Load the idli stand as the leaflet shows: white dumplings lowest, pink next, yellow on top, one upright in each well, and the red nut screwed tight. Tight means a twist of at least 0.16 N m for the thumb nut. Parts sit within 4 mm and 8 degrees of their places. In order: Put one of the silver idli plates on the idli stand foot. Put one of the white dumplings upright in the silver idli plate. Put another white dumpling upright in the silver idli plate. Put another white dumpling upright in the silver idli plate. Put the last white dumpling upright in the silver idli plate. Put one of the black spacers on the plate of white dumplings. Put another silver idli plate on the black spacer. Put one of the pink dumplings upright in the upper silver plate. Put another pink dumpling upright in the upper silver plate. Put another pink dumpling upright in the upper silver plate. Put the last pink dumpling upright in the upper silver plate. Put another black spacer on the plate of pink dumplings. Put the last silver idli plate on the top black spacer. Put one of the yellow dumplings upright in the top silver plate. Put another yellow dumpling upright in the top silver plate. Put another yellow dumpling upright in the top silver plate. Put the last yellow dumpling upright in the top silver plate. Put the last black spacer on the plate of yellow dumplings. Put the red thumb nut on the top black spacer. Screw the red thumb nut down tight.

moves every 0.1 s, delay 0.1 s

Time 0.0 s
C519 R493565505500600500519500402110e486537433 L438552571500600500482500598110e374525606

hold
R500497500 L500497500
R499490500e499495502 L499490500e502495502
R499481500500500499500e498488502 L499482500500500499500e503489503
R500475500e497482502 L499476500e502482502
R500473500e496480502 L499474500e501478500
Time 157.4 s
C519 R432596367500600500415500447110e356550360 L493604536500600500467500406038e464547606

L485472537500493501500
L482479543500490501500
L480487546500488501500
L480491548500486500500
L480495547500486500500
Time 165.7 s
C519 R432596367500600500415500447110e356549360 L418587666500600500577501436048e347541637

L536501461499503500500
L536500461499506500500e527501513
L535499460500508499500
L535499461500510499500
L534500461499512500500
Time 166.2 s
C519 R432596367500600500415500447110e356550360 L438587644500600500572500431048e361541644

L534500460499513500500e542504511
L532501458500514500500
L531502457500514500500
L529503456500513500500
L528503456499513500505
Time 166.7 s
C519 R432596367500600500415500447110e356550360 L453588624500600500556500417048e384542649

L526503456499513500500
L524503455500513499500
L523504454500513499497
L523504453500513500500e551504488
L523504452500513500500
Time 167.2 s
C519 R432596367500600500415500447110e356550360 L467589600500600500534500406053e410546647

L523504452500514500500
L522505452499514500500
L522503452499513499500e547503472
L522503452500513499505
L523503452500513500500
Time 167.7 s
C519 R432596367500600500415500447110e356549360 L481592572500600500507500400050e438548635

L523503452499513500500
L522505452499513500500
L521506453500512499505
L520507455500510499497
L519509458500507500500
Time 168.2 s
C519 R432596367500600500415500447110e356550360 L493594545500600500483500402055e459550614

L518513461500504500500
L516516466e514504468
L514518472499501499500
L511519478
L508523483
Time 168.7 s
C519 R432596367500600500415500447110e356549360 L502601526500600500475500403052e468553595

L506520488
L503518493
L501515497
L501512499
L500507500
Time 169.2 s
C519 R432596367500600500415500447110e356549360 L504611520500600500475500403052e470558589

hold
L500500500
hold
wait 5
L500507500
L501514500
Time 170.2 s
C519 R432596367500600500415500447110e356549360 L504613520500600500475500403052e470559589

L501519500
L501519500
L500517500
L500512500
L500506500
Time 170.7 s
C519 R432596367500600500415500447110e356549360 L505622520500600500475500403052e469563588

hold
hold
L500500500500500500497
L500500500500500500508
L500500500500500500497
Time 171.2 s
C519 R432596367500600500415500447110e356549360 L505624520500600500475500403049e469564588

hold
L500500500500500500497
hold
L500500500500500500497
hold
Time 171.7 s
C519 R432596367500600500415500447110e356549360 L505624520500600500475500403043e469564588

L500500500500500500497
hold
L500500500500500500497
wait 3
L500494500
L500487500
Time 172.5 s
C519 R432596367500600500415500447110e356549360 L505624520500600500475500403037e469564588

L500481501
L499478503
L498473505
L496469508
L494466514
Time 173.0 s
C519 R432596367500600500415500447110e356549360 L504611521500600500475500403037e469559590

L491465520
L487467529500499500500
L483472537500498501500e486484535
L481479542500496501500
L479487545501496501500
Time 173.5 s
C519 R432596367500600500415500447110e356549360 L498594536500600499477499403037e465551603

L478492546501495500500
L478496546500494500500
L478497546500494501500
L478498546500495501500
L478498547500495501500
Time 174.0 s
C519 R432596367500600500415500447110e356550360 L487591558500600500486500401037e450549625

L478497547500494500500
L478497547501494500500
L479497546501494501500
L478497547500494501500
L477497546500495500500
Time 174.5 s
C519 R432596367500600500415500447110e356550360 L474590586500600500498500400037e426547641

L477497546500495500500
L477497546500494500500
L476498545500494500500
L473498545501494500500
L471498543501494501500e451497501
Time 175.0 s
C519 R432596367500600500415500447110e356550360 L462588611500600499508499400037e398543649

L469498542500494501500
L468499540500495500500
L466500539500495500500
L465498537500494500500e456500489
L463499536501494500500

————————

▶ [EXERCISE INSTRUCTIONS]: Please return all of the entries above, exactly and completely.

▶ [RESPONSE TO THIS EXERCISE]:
Load the idli stand as the leaflet shows: white dumplings lowest, pink next, yellow on top, one upright in each well, and the red nut screwed tight. Tight means a twist of at least 0.16 N m for the thumb nut. Parts sit within 4 mm and 8 degrees of their places. In order: Put one of the silver idli plates on the idli stand foot. Put one of the white dumplings upright in the silver idli plate. Put another white dumpling upright in the silver idli plate. Put another white dumpling upright in the silver idli plate. Put the last white dumpling upright in the silver idli plate. Put one of the black spacers on the plate of white dumplings. Put another silver idli plate on the black spacer. Put one of the pink dumplings upright in the upper silver plate. Put another pink dumpling upright in the upper silver plate. Put another pink dumpling upright in the upper silver plate. Put the last pink dumpling upright in the upper silver plate. Put another black spacer on the plate of pink dumplings. Put the last silver idli plate on the top black spacer. Put one of the yellow dumplings upright in the top silver plate. Put another yellow dumpling upright in the top silver plate. Put another yellow dumpling upright in the top silver plate. Put the last yellow dumpling upright in the top silver plate. Put the last black spacer on the plate of yellow dumplings. Put the red thumb nut on the top black spacer. Screw the red thumb nut down tight.

moves every 0.1 s, delay 0.1 s

Time 0.0 s
C519 R493565505500600500519500402110e486537433 L438552571500600500482500598110e374525606

hold
R500497500 L500497500
R499490500e499495502 L499490500e502495502
R499481500500500499500e498488502 L499482500500500499500e503489503
R500475500e497482502 L499476500e502482502
R500473500e496480502 L499474500e501478500
Time 157.4 s
C519 R432596367500600500415500447110e356550360 L493604536500600500467500406038e464547606

L485472537500493501500
L482479543500490501500
L480487546500488501500
L480491548500486500500
L480495547500486500500
Time 165.7 s
C519 R432596367500600500415500447110e356549360 L418587666500600500577501436048e347541637

L536501461499503500500
L536500461499506500500e527501513
L535499460500508499500
L535499461500510499500
L534500461499512500500
Time 166.2 s
C519 R432596367500600500415500447110e356550360 L438587644500600500572500431048e361541644

L534500460499513500500e542504511
L532501458500514500500
L531502457500514500500
L529503456500513500500
L528503456499513500505
Time 166.7 s
C519 R432596367500600500415500447110e356550360 L453588624500600500556500417048e384542649

L526503456499513500500
L524503455500513499500
L523504454500513499497
L523504453500513500500e551504488
L523504452500513500500
Time 167.2 s
C519 R432596367500600500415500447110e356550360 L467589600500600500534500406053e410546647

L523504452500514500500
L522505452499514500500
L522503452499513499500e547503472
L522503452500513499505
L523503452500513500500
Time 167.7 s
C519 R432596367500600500415500447110e356549360 L481592572500600500507500400050e438548635

L523503452499513500500
L522505452499513500500
L521506453500512499505
L520507455500510499497
L519509458500507500500
Time 168.2 s
C519 R432596367500600500415500447110e356550360 L493594545500600500483500402055e459550614

L518513461500504500500
L516516466e514504468
L514518472499501499500
L511519478
L508523483
Time 168.7 s
C519 R432596367500600500415500447110e356549360 L502601526500600500475500403052e468553595

L506520488
L503518493
L501515497
L501512499
L500507500
Time 169.2 s
C519 R432596367500600500415500447110e356549360 L504611520500600500475500403052e470558589

hold
L500500500
hold
wait 5
L500507500
L501514500
Time 170.2 s
C519 R432596367500600500415500447110e356549360 L504613520500600500475500403052e470559589

L501519500
L501519500
L500517500
L500512500
L500506500
Time 170.7 s
C519 R432596367500600500415500447110e356549360 L505622520500600500475500403052e469563588

hold
hold
L500500500500500500497
L500500500500500500508
L500500500500500500497
Time 171.2 s
C519 R432596367500600500415500447110e356549360 L505624520500600500475500403049e469564588

hold
L500500500500500500497
hold
L500500500500500500497
hold
Time 171.7 s
C519 R432596367500600500415500447110e356549360 L505624520500600500475500403043e469564588

L500500500500500500497
hold
L500500500500500500497
wait 3
L500494500
L500487500
Time 172.5 s
C519 R432596367500600500415500447110e356549360 L505624520500600500475500403037e469564588

L500481501
L499478503
L498473505
L496469508
L494466514
Time 173.0 s
C519 R432596367500600500415500447110e356549360 L504611521500600500475500403037e469559590

L491465520
L487467529500499500500
L483472537500498501500e486484535
L481479542500496501500
L479487545501496501500
Time 173.5 s
C519 R432596367500600500415500447110e356549360 L498594536500600499477499403037e465551603

L478492546501495500500
L478496546500494500500
L478497546500494501500
L478498546500495501500
L478498547500495501500
Time 174.0 s
C519 R432596367500600500415500447110e356550360 L487591558500600500486500401037e450549625

L478497547500494500500
L478497547501494500500
L479497546501494501500
L478497547500494501500
L477497546500495500500
Time 174.5 s
C519 R432596367500600500415500447110e356550360 L474590586500600500498500400037e426547641

L477497546500495500500
L477497546500494500500
L476498545500494500500
L473498545501494500500
L471498543501494501500e451497501
Time 175.0 s
C519 R432596367500600500415500447110e356550360 L462588611500600499508499400037e398543649

L469498542500494501500
L468499540500495500500
L466500539500495500500
L465498537500494500500e456500489
L463499536501494500500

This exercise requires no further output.